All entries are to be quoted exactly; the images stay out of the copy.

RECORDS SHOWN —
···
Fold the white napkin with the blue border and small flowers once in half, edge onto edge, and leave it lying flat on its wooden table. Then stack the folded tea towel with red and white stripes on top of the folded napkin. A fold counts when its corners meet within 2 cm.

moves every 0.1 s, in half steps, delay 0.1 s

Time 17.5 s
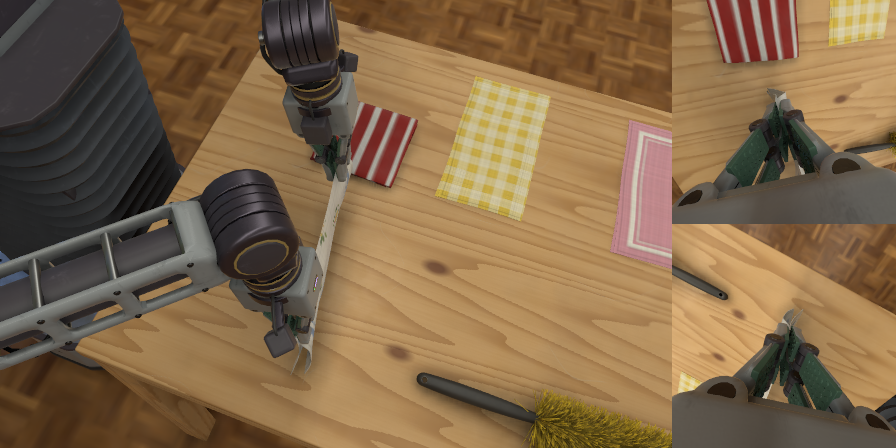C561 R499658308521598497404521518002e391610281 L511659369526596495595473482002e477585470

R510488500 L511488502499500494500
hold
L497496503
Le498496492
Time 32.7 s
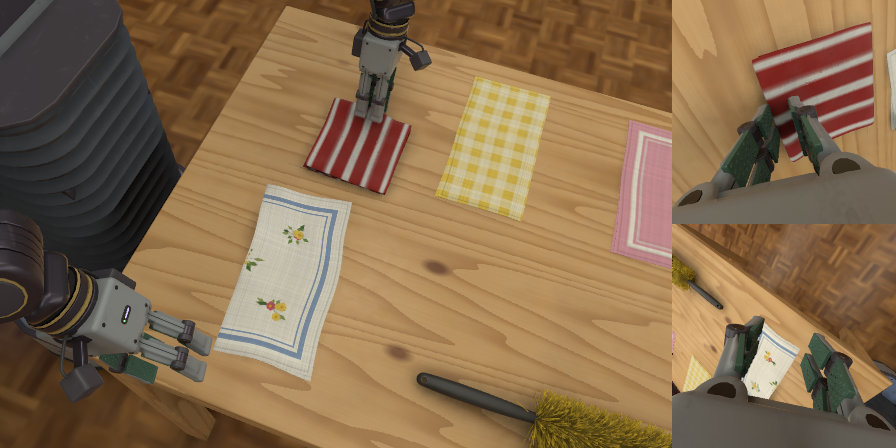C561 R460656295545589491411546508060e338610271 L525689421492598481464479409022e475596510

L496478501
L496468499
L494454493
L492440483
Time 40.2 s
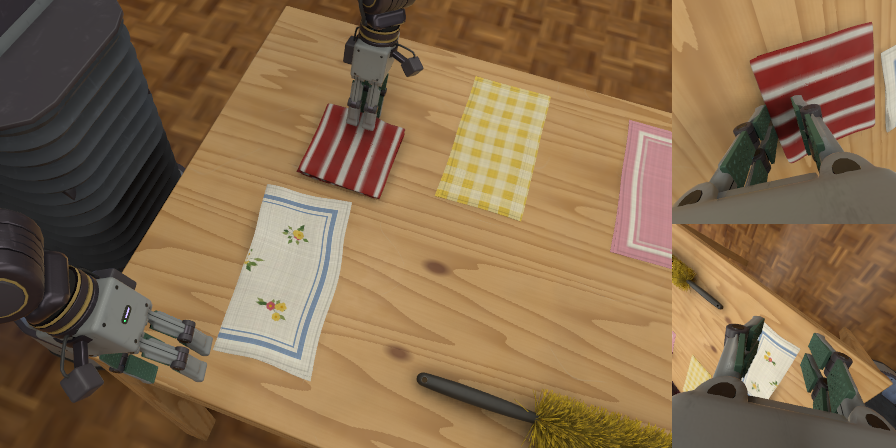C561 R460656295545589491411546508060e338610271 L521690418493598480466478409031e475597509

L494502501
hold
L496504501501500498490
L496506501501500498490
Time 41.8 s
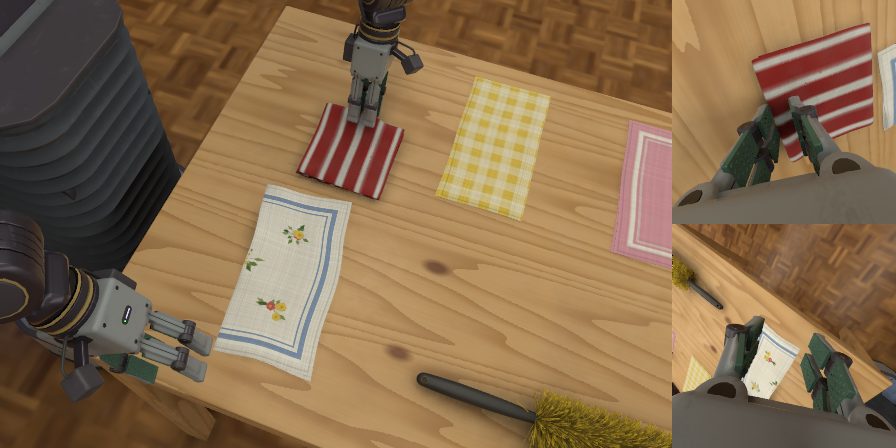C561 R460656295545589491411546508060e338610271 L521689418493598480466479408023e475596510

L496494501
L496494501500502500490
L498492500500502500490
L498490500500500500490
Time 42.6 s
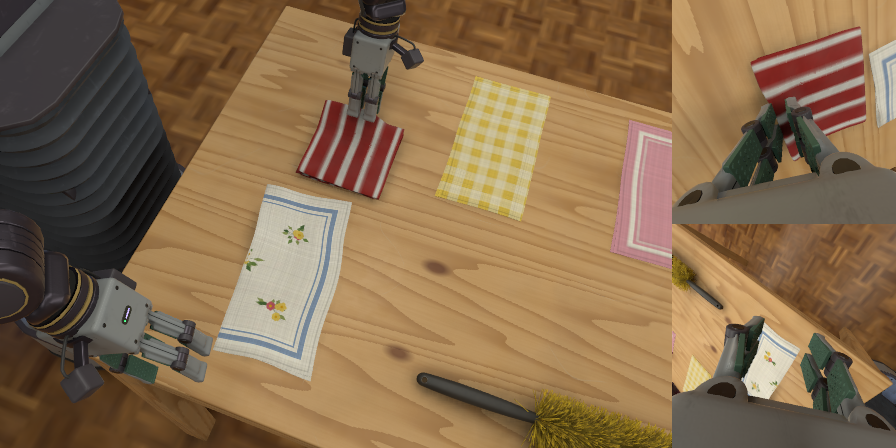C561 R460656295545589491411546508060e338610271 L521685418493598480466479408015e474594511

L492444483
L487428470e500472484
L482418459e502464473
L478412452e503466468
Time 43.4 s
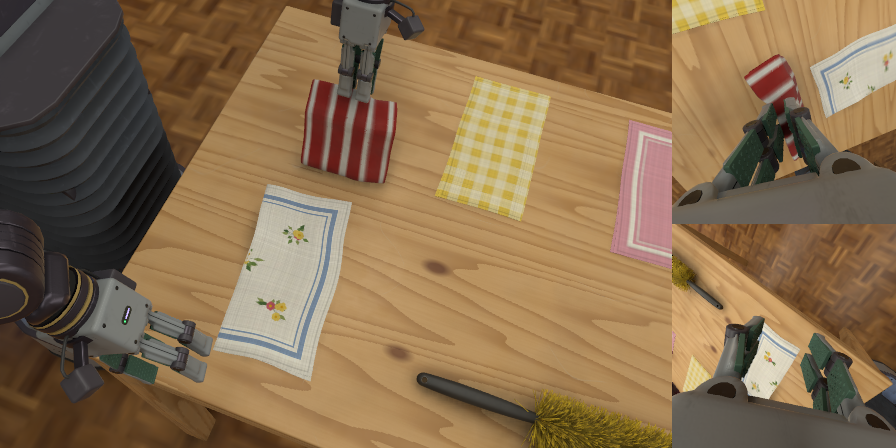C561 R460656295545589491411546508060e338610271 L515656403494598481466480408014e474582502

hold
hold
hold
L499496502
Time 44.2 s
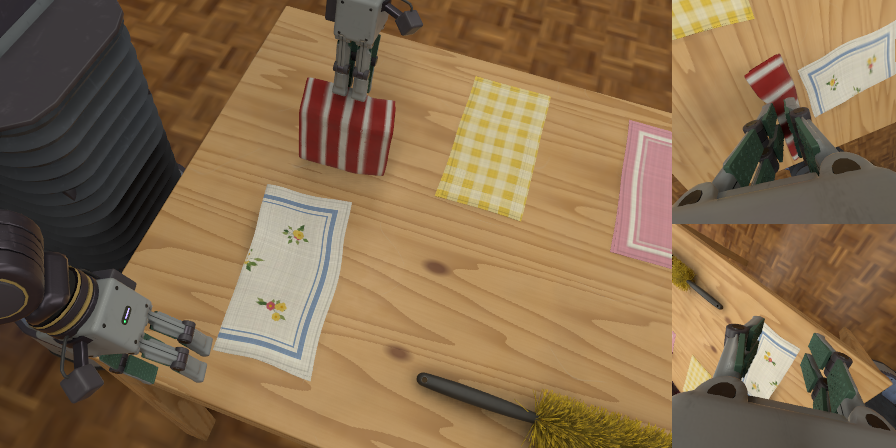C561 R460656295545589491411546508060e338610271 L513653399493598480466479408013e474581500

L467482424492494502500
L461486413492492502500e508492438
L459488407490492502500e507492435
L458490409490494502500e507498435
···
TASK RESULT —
Fold the white napkin with the blue border and small flowers once in half, edge onto edge, and leave it lying flat on its wooden table. Then stack the folded tea towel with red and white stripes on top of the folded napkin. A fold counts when its corners meet within 2 cm.

moves every 0.1 s, in half steps, delay 0.1 s

Time 17.5 s
C561 R499658308521598497404521518002e391610281 L511659369526596495595473482002e477585470

R510488500 L511488502499500494500
hold
L497496503
Le498496492
Time 32.7 s
C561 R460656295545589491411546508060e338610271 L525689421492598481464479409022e475596510

L496478501
L496468499
L494454493
L492440483
Time 40.2 s
C561 R460656295545589491411546508060e338610271 L521690418493598480466478409031e475597509

L494502501
hold
L496504501501500498490
L496506501501500498490
Time 41.8 s
C561 R460656295545589491411546508060e338610271 L521689418493598480466479408023e475596510

L496494501
L496494501500502500490
L498492500500502500490
L498490500500500500490
Time 42.6 s
C561 R460656295545589491411546508060e338610271 L521685418493598480466479408015e474594511

L492444483
L487428470e500472484
L482418459e502464473
L478412452e503466468
Time 43.4 s
C561 R460656295545589491411546508060e338610271 L515656403494598481466480408014e474582502

hold
hold
hold
L499496502
Time 44.2 s
C561 R460656295545589491411546508060e338610271 L513653399493598480466479408013e474581500

L467482424492494502500
L461486413492492502500e508492438
L459488407490492502500e507492435
L458490409490494502500e507498435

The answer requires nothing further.